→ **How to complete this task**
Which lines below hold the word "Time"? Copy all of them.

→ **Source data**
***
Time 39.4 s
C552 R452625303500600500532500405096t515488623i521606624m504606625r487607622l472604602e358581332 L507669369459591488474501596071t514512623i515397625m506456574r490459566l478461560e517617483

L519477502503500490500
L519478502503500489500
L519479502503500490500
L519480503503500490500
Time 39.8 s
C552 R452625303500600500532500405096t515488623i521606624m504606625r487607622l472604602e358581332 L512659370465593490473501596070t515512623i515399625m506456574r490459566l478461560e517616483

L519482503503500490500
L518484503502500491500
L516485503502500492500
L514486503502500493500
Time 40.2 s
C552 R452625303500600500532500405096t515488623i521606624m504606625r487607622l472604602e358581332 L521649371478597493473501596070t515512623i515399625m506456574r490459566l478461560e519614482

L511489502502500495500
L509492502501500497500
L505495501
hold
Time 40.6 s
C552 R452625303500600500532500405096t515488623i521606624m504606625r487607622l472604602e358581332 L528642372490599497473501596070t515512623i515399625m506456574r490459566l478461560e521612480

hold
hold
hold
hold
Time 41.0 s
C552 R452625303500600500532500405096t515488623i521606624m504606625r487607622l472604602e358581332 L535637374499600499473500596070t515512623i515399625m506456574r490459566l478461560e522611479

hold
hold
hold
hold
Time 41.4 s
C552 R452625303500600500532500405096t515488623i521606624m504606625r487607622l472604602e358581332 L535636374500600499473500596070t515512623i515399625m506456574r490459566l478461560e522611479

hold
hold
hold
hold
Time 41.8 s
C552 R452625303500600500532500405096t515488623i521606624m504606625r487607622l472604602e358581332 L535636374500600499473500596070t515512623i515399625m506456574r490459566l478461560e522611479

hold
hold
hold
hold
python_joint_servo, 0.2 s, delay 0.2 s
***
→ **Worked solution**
Time 39.4 s
Time 39.8 s
Time 40.2 s
Time 40.6 s
Time 41.0 s
Time 41.4 s
Time 41.8 s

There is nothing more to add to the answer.